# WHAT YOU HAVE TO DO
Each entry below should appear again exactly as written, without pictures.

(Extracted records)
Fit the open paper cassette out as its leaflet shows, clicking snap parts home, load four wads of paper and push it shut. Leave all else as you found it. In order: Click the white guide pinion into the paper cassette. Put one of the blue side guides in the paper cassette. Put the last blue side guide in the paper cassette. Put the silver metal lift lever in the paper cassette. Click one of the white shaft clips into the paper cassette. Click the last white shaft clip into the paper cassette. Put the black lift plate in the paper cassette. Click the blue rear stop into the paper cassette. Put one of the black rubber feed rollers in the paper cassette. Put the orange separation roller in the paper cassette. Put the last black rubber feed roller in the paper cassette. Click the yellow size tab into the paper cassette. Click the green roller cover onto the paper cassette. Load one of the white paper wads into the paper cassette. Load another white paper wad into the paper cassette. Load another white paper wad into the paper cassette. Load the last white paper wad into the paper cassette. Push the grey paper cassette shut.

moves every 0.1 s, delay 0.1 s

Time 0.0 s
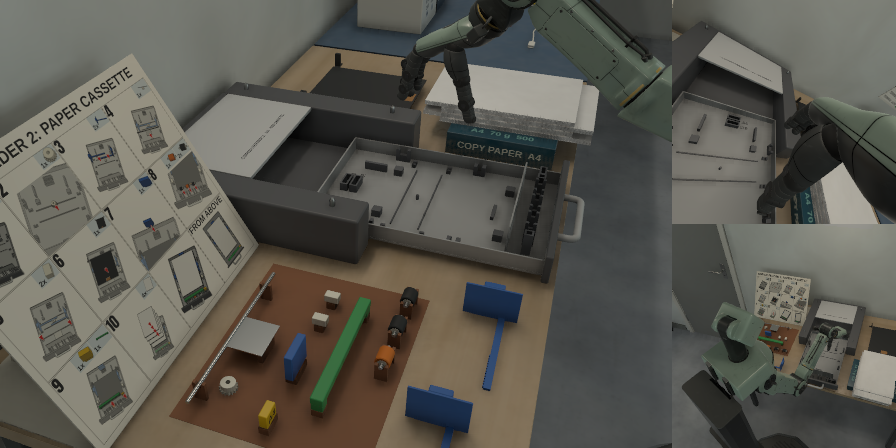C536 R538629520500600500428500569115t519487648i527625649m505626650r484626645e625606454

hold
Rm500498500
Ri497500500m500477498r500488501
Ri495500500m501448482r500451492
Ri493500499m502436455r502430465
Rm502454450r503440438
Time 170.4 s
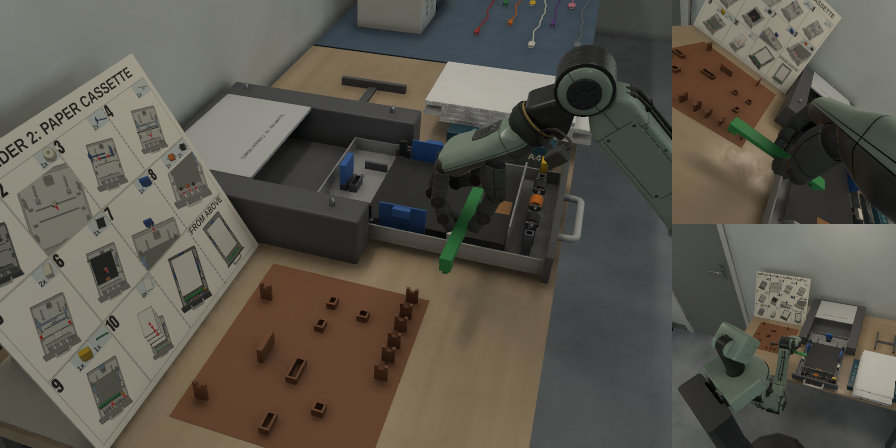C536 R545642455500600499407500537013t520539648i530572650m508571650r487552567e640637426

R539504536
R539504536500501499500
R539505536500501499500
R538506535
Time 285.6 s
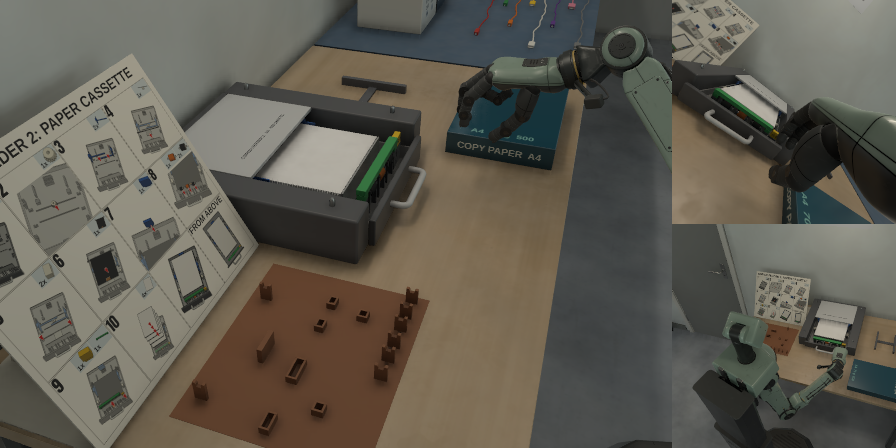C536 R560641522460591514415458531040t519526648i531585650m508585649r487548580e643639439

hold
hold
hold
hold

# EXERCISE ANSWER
Fit the open paper cassette out as its leaflet shows, clicking snap parts home, load four wads of paper and push it shut. Leave all else as you found it. In order: Click the white guide pinion into the paper cassette. Put one of the blue side guides in the paper cassette. Put the last blue side guide in the paper cassette. Put the silver metal lift lever in the paper cassette. Click one of the white shaft clips into the paper cassette. Click the last white shaft clip into the paper cassette. Put the black lift plate in the paper cassette. Click the blue rear stop into the paper cassette. Put one of the black rubber feed rollers in the paper cassette. Put the orange separation roller in the paper cassette. Put the last black rubber feed roller in the paper cassette. Click the yellow size tab into the paper cassette. Click the green roller cover onto the paper cassette. Load one of the white paper wads into the paper cassette. Load another white paper wad into the paper cassette. Load another white paper wad into the paper cassette. Load the last white paper wad into the paper cassette. Push the grey paper cassette shut.

moves every 0.1 s, delay 0.1 s

Time 0.0 s
C536 R538629520500600500428500569115t519487648i527625649m505626650r484626645e625606454

hold
Rm500498500
Ri497500500m500477498r500488501
Ri495500500m501448482r500451492
Ri493500499m502436455r502430465
Rm502454450r503440438
Time 170.4 s
C536 R545642455500600499407500537013t520539648i530572650m508571650r487552567e640637426

R539504536
R539504536500501499500
R539505536500501499500
R538506535
Time 285.6 s
C536 R560641522460591514415458531040t519526648i531585650m508585649r487548580e643639439

hold
hold
hold
hold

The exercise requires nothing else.